Havoc is open-source, simple to use, and has little defensive-focused coverage, making it a popular option for adversaries. Over time, it’s likely to grow even more popular, particularly as other tools like Cobalt Strike already have extensive defensive coverage. Some organizations like ZScaler, Critical Start, and The Stack have analyzed Havoc demons actively used in the wild targeting government organizations.

Between Q4 2022 and Q1 2023, Havoc coverage increased as it could be used to bypass the latest version of Windows 11 Defender. Threat actors have since utilized Havoc, leveraging third-party tools and plugins to bypass AV and EDR solutions, enhancing their flexibility in attacks. 

Between Q2 and Q4 2023, Spamhaus released its Botnet Threat Updates report, revealing a 22% increase in the use of Havoc as a backdoor during that period. The graph below represents the total change in the use of Havoc throughout 2023.

There was a 36% drop in use between Q2 and Q3 2023. This decline may be attributed to the waning novelty of bypassing Defender, as Microsoft consistently updates its security measures to safeguard users against emerging threats. Toward the end of the year, there was a 22% increase in Havoc usage. This trend suggests that with ongoing updates to Havoc and extensive research into other C2 frameworks, Havoc will inevitably be used more by threat actors.

This graph was created and informed based on the Spamhaus Q2, Spamhaus Q3, and Spamhaus Q4 2023 threat reports.

Because defensive coverage isn’t very common right now for Havoc, it’s important that defenders understand Havoc’s capabilities and equip themselves with the knowledge of detecting and analyzing Havoc, including its traffic and generated artifacts. The Immersive Labs Cyber Threat Intelligence (CTI) team has closely examined Havoc and identified methods for incident responders to obtain both host-based and network-based indicators of compromise (IoCs).

This report details these technical findings and the detection engineering process used to discover them. 

To capture all of the traffic and artifacts necessary for analyzing the Havoc agents, we first set up a specialized range made for detection engineering with high-fidelity log collection and EDR capabilities. This was deployed using an Immersive Lab’s Cyber Range template. You can achieve the same outcome by manually deploying your own infrastructure, following Havoc C2’s documentation, and reading this report.

The range had the following essential components:

• An external host machine to deploy the agent (playing the attacker role)
• Event logging
  • Sysmon
  • Elastic
• Network logging
  • Full packet capture
  • DNS logging
  • TLS secrets
• EDR
  • Velociraptor
• Reset/restore

With our defensive range, called Heimdall, in place, we then had to deploy the attacker’s infrastructure. All that was required to run Havoc was a Kali Linux instance on a public IP address. Ubuntu 20.04/22.04, Debian-based distributions, Arch distributions, and MacOS also work, though the steps to installing and setting up Havoc will differ based on the distribution you use.
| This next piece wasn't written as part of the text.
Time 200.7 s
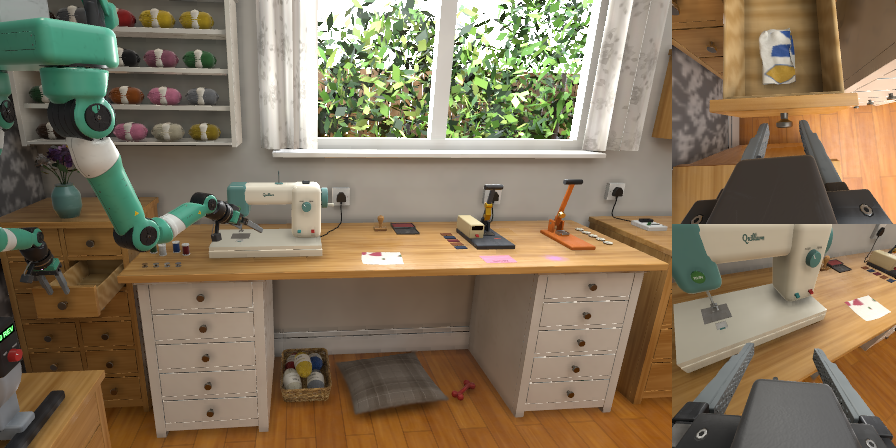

The Havoc installation documentation covers these differences. A single AWS EC2 (or similar) instance on a public IP address is all that’s needed, making it easy to open the required TCP, HTTP/S, and DNS ports to the range.

The Havoc C2 framework is split into two components: the teamserver and the client. The teamserver handles connected offensive operators and manages the listeners, along with callback parsing and the downloading of screenshots and files from the demon (agent). The client side is the user interface that operators will see; operators can task the agent and receive outputs, such as command outputs, or loot. Loot is a term defined by Havoc and includes screenshots and file downloads.

For more details on how to use Havoc, please refer to Havoc’s documentation.

Installation is pretty straightforward. Exact steps for installing, configuring, and creating payloads can be found in Havoc’s official documentation and GitHub repository.

Our research aimed to identify reliable and repeatable ways to obtain encryption keys. Reverse engineering a demon yielded no actionable results. We needed a way to determine what the keys were, so they could be used to decrypt and examine memory and network traffic.

To that end, we adopted the same technique we used in our Sliver C2 research. Because Havoc is open source, we identified the source code responsible for generating the encryption keys and added print statements to the code.

Upon modifying aes.go, recompiling the teamserver, and running the demon, the keys were printed as standard output.

Now that we knew what the keys were, we used this knowledge to develop a methodology for obtaining the keys from packet captures and memory dumps.

Another method we found was to obtain the keys from the database using SQLite. This involves running sqlite3 from teamserver.db, and running the query below, replacing the AgentID with the agent ID of your demon.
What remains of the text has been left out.